Reality Forces EU to Soften Stance on Greece
Germany and the International Monetary Fund appeared to soften their stance on the Greek debt crisis over the weekend ahead of an European Union summit which could decide whether the debt-ridden euro member is given a new tranche of international aid.
"On the one hand, we should demand that the agreements on which we decided together are kept. But on the other hand, we should, in our role as friends and partners, offer assistance and support, " she said.
Christine Lagarde , the managing director of the IMF, said too much austerity in Greece could impact the credibility of the plan to bring its debt burden under control, in an interview with CNBC's Maria Bartiromo.
"If we put upon them obligations that they simply cannot deliver on, because it's just too hard and too much — the program is not going to be credible. So, our position is that we would rather have a program that is difficult but credible, rather than a program that is going to be so difficult that it is not credible. It takes time, " Lagarde said.
With the Greek economy stuck in a deep recession and unemployment topping 25 percent , the "troika" (the European Commission, the European Central Bank , and the IMF) is reported to be about to give Greece the time it is needed. Der Spiegel, the German magazine, reported that Athens will be given another two years to implement tough budget cuts and reforms.
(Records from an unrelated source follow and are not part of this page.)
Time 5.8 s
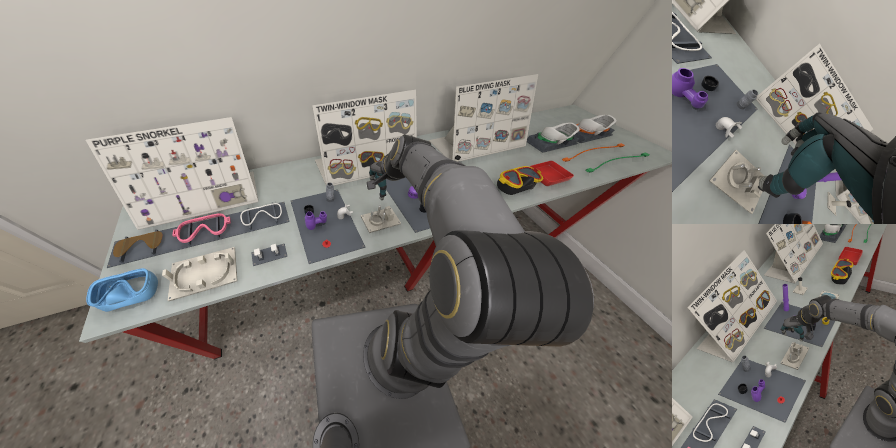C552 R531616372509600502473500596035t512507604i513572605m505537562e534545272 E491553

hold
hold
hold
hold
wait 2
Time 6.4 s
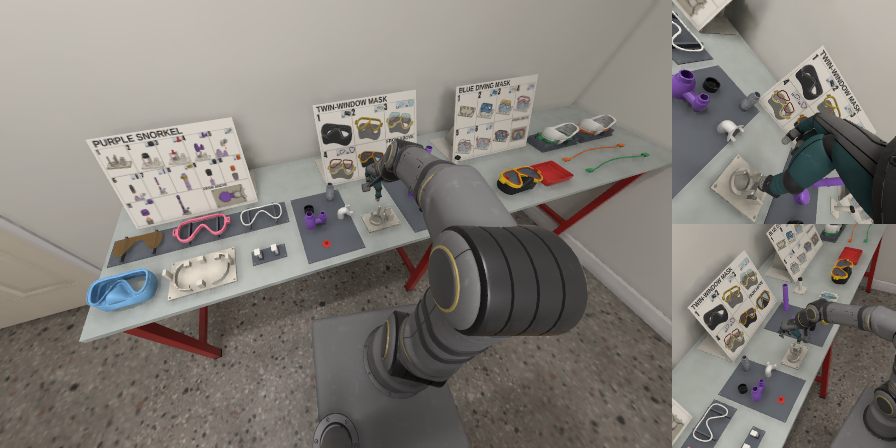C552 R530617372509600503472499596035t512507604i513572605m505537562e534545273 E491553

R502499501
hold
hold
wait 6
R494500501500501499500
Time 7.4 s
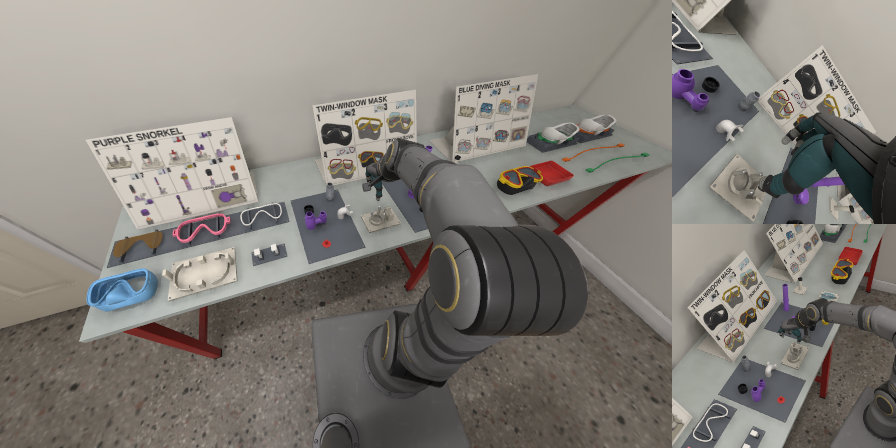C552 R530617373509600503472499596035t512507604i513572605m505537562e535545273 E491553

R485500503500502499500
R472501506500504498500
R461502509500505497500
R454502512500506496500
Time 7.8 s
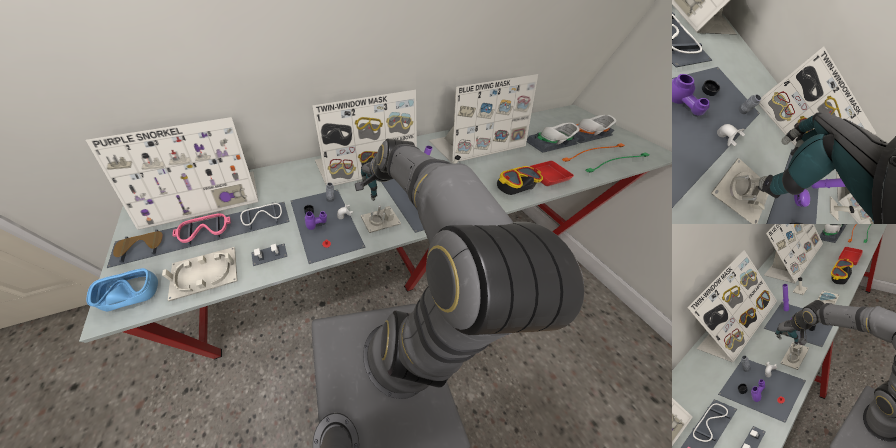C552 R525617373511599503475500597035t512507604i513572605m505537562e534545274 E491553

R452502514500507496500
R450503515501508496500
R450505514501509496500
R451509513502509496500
According to Der Spiegel, the troika now expects Greece to miss its debt targets under the terms of its bailout with the ECB and IMF. The IMF expects total Greek debt to hit 140 percent by the end of the decade, versus a target of 120 percent of gross domestic product . The Spiegel report claims public-sector creditors will need to forgive some of Greece's debt to achieve that target.
Greece itself expects another year of recession in 2013, with the economy contracting by nearly 4 percent and its debt-to-GDP ratio hitting 179 percent.
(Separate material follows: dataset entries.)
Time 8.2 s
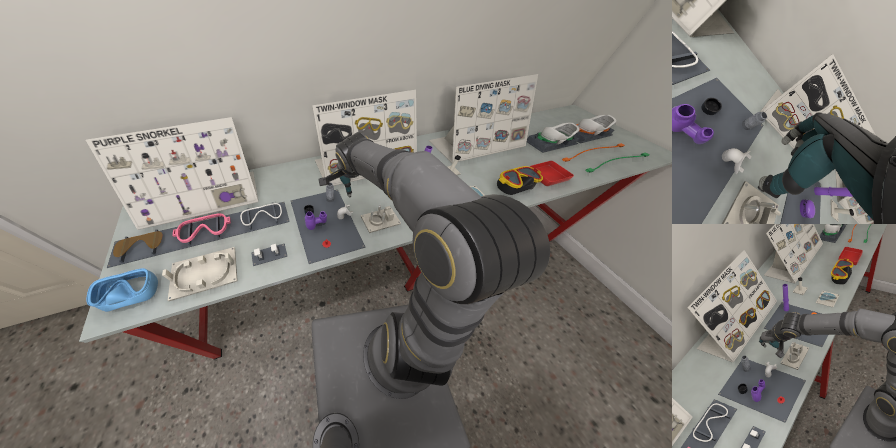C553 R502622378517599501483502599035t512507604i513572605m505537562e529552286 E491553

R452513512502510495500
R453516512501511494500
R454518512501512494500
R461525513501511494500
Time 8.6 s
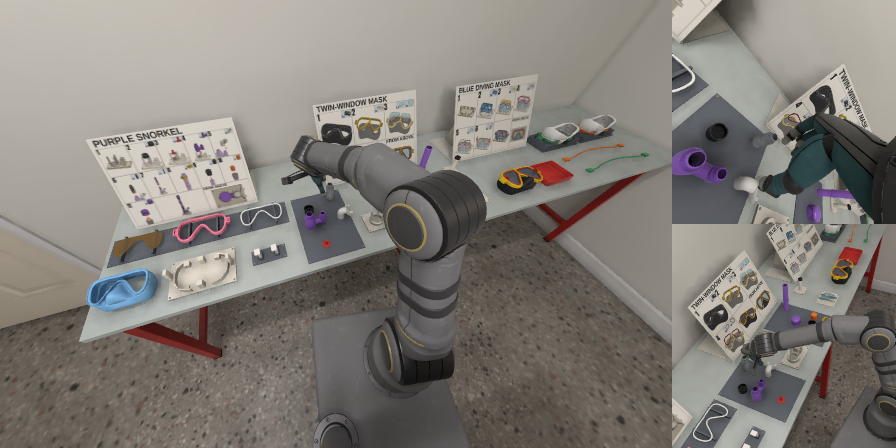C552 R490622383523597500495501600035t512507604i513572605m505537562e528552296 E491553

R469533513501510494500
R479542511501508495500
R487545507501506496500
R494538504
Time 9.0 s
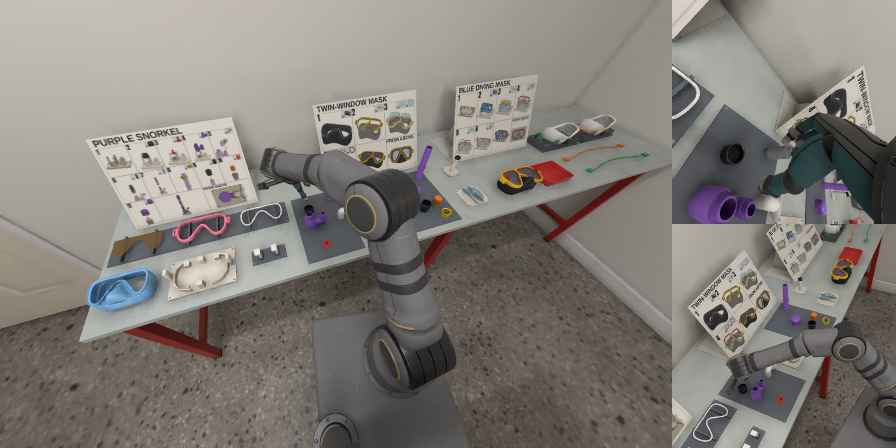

Over the weekend, a leading member of the ECB governing council indicated that plans where afoot to help Greece lower its debt to GDP ratio. German ECB board member Joerg Asmussen said Athens may be able to buy back some its bonds with cash from the European Stability Mechanism.
While key players are softening their stance on Greece, others in Northern Europe may not have seen the memo.
"It's most probable that they will leave, " said the Swedish Finance Minister Anders Borg, referring to Greece as the IMF meeting in Tokyo drew to a close. "We shouldn't rule out this happening in the next half-year."